If it is a scientist, we check his or her competency and the context in which the research was carried out. Anyway, we have to check the source’s source, to which the person who makes the statement is referring to. If we can’t find answers to the questions that bother us, then we more likely are dealing with manipulative behaviour or a fake. During the period of preparation for elections, mass media and social networks are full of political statements – this is an excellent study material for application of techniques and algorithms of fact checking in order to learn detecting manipulation in the use of information. However, SUSU’s EUfactcheck project is first of all of educational nature. We don’t set the goal to convict someone of lying. We need to teach master’s degree student-journalists fundamentals of fact checking and verification, as well as teach them how to operate with the tools. Master’s degree students will be able to apply these skills and abilities during elections to the European Parliament, and publish results of the checking at a real media platform.

– How is the topic of fact checking is going to be covered at the key event of the SUSU Faculty of Journalism – the Science-and-Education Forum called “Communication Leader-2019”?

L.Sh.: During the conference of the European Journalism Training Association in Thessaloniki, we discussed important cooperation issues with EJTA President Nico Drok and received a consent of EJTA representatives from universities of Greece, Belgium and Holland to take part in the Science-and-Education Forum entitled “Communication Leader” which is to be held in March of 2019. Fact checking is going to be the key topic of the conference.
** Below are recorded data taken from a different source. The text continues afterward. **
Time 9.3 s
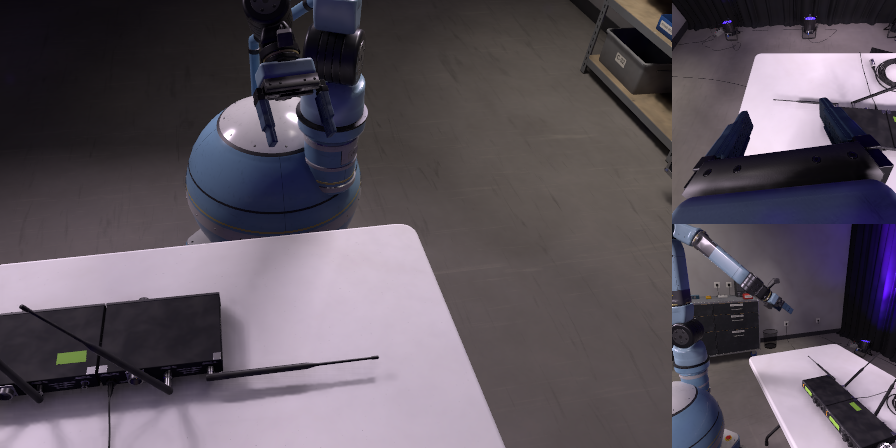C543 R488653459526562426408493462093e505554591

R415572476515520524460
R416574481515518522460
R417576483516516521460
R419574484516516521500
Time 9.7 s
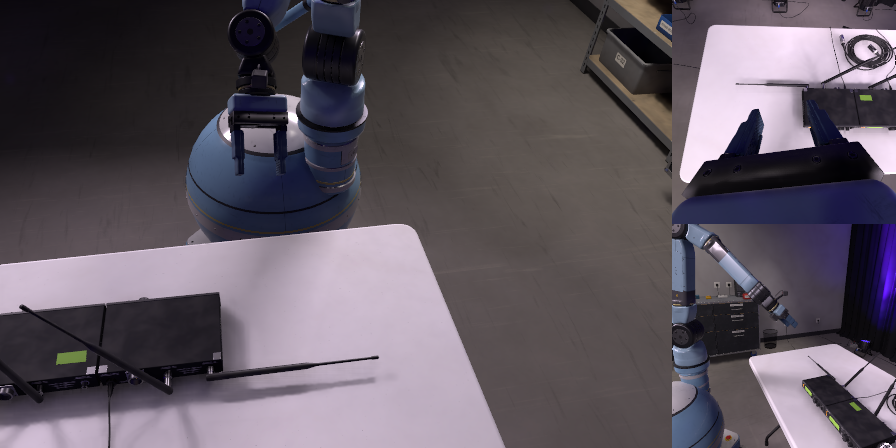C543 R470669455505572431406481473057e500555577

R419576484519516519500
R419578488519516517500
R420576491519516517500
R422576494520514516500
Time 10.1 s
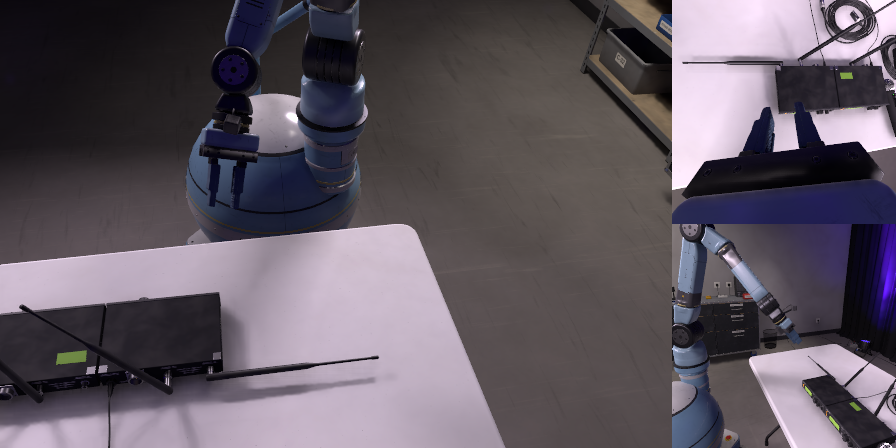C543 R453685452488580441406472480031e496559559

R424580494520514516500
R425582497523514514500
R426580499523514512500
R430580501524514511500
Within the Communication Leader-2019 Forum, online master-classes of teaching staff from universities participating in the project are going to be held. For example, master classes are scheduled to be held by representatives of the Institute of Mass Communication (Stuttgart, Germany), Haaga-Helia University of Applied Sciences (Finland), and Thomas More University (Belgium). Master classes are going to be targeted at teaching staff of the Faculty of Journalism as well as at bachelor’s and master’s degree students.

Within the Forum, there is a scheduled visit of SUSU by a lecturer from the Aristotle University (Thessaloniki, Greece) Nikos Panagiotou, who is going to hold a master class for students and teaching staff of SUSU and deliver a report dedicated to specificity of fact checking.

– Tell us about your plans regarding the project. What key events are scheduled for the nearest future?

L.Sh.: In January of 2019, we are going to take part in another educational event at the Utrecht University, which is going to signal the beginning of publications of fact checking results within the EUfactcheck project. We are also planning to publish reviews of Russian mass media materials dedicated to elections in Europe, as well as analyse the quality of translation of foreign news and statements of politicians. It is important for us to see the personas and the statements which Russian mass media get focused on. What is more actively implemented into the minds of Russian audience? What events are neglected? What does European mass media publish and why it does not, say, gets covered in our mass media? All of this is important for us specifically from the position of educational process – teaching future journalists carry out fact checking having equipped them with specialised tools.